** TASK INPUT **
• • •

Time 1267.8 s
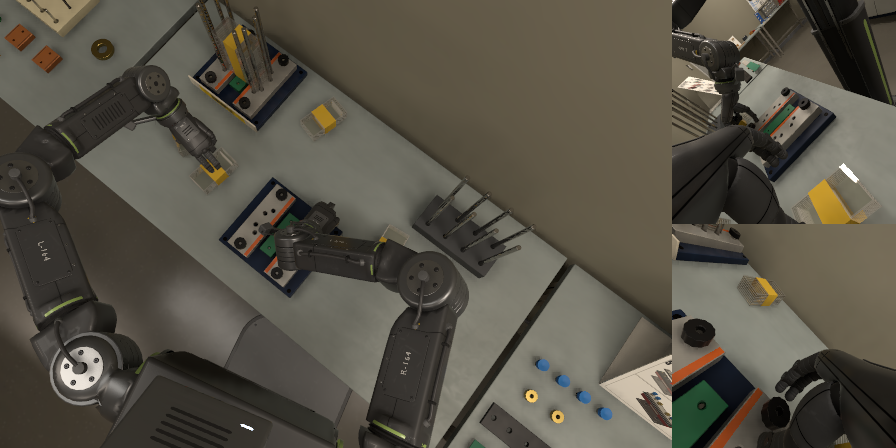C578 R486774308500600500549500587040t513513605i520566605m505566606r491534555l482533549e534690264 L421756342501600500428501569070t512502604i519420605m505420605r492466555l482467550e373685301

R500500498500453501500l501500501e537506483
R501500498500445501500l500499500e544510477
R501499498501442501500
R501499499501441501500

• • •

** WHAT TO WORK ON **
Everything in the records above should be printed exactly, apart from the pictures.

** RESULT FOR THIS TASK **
Time 1267.8 s
C578 R486774308500600500549500587040t513513605i520566605m505566606r491534555l482533549e534690264 L421756342501600500428501569070t512502604i519420605m505420605r492466555l482467550e373685301

R500500498500453501500l501500501e537506483
R501500498500445501500l500499500e544510477
R501499498501442501500
R501499499501441501500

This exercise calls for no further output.